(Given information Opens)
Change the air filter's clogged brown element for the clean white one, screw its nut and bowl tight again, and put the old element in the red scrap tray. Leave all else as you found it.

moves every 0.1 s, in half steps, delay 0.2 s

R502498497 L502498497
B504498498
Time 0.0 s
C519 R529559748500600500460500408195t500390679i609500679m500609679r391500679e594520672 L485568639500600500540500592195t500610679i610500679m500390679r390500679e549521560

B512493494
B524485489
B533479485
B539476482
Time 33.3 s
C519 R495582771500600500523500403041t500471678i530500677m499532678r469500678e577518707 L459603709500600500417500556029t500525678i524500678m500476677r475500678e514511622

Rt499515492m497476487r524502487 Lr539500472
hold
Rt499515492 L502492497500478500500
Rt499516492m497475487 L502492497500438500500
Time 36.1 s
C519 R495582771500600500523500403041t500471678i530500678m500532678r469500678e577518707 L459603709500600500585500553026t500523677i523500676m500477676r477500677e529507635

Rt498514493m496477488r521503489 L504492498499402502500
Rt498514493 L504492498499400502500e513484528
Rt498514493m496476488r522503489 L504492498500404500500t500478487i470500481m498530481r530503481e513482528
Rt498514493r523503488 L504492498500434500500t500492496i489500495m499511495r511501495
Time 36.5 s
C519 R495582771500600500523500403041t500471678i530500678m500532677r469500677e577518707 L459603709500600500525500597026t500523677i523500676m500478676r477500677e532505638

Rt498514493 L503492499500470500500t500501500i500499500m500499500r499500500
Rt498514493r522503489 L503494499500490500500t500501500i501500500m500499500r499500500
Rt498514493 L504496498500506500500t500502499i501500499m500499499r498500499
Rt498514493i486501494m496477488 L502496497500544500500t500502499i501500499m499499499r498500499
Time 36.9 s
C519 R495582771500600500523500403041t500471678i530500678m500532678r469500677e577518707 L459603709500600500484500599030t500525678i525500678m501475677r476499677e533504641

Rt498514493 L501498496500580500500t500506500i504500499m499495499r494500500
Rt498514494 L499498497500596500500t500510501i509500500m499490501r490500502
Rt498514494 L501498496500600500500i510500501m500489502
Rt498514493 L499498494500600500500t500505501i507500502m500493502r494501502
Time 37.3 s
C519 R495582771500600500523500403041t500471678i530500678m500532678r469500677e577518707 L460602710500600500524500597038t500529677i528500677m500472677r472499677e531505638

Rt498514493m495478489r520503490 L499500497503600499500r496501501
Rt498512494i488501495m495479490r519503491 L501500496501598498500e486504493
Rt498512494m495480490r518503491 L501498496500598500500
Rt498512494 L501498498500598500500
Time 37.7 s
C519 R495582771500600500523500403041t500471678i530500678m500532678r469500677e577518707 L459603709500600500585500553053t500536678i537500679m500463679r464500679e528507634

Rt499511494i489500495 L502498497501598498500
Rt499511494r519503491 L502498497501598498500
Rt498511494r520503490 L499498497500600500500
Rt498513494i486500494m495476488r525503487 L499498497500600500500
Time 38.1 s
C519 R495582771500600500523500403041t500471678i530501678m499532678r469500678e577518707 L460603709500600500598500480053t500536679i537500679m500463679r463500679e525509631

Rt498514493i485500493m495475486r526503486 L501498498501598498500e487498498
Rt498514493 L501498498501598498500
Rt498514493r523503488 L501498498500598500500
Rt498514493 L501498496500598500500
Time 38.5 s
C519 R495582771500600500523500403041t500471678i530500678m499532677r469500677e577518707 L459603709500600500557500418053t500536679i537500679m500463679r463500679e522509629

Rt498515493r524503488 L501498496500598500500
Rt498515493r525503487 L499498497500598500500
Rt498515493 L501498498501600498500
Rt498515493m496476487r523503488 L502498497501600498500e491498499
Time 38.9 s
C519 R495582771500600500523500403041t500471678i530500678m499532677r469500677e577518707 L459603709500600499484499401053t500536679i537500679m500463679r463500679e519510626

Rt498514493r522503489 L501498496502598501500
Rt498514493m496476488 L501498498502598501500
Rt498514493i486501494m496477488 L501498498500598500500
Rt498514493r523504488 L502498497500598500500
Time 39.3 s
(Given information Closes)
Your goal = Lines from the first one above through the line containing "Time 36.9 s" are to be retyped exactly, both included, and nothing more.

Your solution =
Change the air filter's clogged brown element for the clean white one, screw its nut and bowl tight again, and put the old element in the red scrap tray. Leave all else as you found it.

moves every 0.1 s, in half steps, delay 0.2 s

R502498497 L502498497
B504498498
Time 0.0 s
C519 R529559748500600500460500408195t500390679i609500679m500609679r391500679e594520672 L485568639500600500540500592195t500610679i610500679m500390679r390500679e549521560

B512493494
B524485489
B533479485
B539476482
Time 33.3 s
C519 R495582771500600500523500403041t500471678i530500677m499532678r469500678e577518707 L459603709500600500417500556029t500525678i524500678m500476677r475500678e514511622

Rt499515492m497476487r524502487 Lr539500472
hold
Rt499515492 L502492497500478500500
Rt499516492m497475487 L502492497500438500500
Time 36.1 s
C519 R495582771500600500523500403041t500471678i530500678m500532678r469500678e577518707 L459603709500600500585500553026t500523677i523500676m500477676r477500677e529507635

Rt498514493m496477488r521503489 L504492498499402502500
Rt498514493 L504492498499400502500e513484528
Rt498514493m496476488r522503489 L504492498500404500500t500478487i470500481m498530481r530503481e513482528
Rt498514493r523503488 L504492498500434500500t500492496i489500495m499511495r511501495
Time 36.5 s
C519 R495582771500600500523500403041t500471678i530500678m500532677r469500677e577518707 L459603709500600500525500597026t500523677i523500676m500478676r477500677e532505638

Rt498514493 L503492499500470500500t500501500i500499500m500499500r499500500
Rt498514493r522503489 L503494499500490500500t500501500i501500500m500499500r499500500
Rt498514493 L504496498500506500500t500502499i501500499m500499499r498500499
Rt498514493i486501494m496477488 L502496497500544500500t500502499i501500499m499499499r498500499
Time 36.9 s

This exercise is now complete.